Sacks argues that new ideas must somehow be able to fit into a mental world view:

It is not enough to apprehend something, to “get” something, in a flash. The mind must be able to accommodate it, to retain it. The first barrier lies in allowing oneself to encounter new ideas, to create a mental space, a category with potential connection- and then to bring these ideas into full and stable consciousness, to give them conceptual form, holding them in mind even if they contradict one’s existing concepts, beliefs, or categories. This process of accommodation, of spaciousness of mind, is crucial in determining whether an idea or discovery will take hold and bear fruit or whether it will be forgot-ten, fade, and die without issue.

– Oliver Sacks, The River of Consciousness, p.

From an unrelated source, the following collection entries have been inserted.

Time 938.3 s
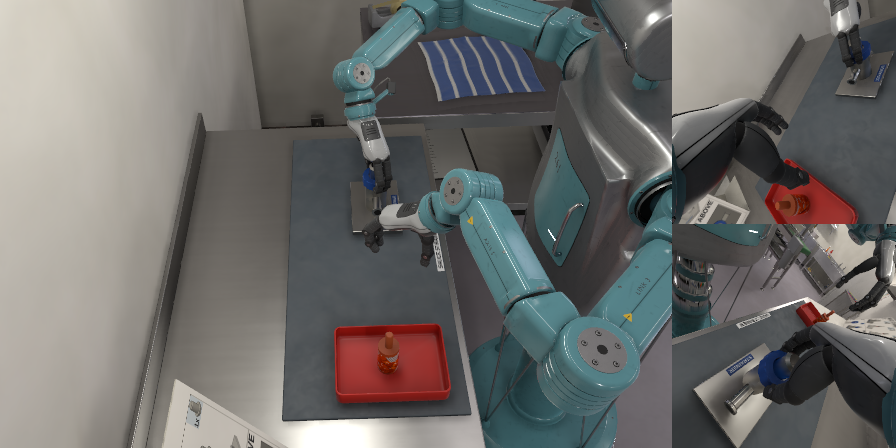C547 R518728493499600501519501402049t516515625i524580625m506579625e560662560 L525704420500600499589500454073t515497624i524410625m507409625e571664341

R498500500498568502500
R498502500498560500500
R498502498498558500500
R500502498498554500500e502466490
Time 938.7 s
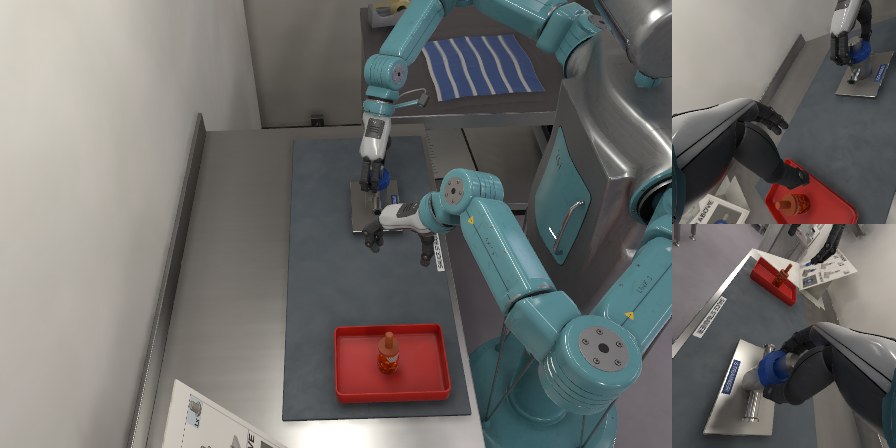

I think there is something to this; I see it, however, as more deeply connected to discourse among the participants in the field. I think that for something to ‘catch on,’ others must not only recognize it, but be able to link it to other ideas, theories, models and frameworks. It must have something to say that will shape how other ideas are understood. It is sort of a large scale version of how I see kairos as working: just as there is a moment where words can have an impact and make a difference, the same is true, mutatis mutants, for ideas.

Sacks also speculates that luck, or contingency, plays a big role in the reception of ideas. By analogy with what Gould has argued for evolution — that evolution would play out quite differently if it were ‘re-run’ – so, if it were possible to replay the history of a discipline, we might see it the discipline follow different paths of development based on happenstance and chance.

Final Thoughts

An interesting book. A number of the essays — especially those in the middle — feel unfinished, or at least lack the degree of narrative and the sense of closure that are common in essays. Given that this book was assembled, under Sacks direction during the last weeks of his life, this does not seem surprising. The essays that touch on the history of science — those on Darwin (2) and Fred – are the strongest, in my opinion, along with the closing essay on Scotoma, which also muses on the role of neglect and forgetting in science.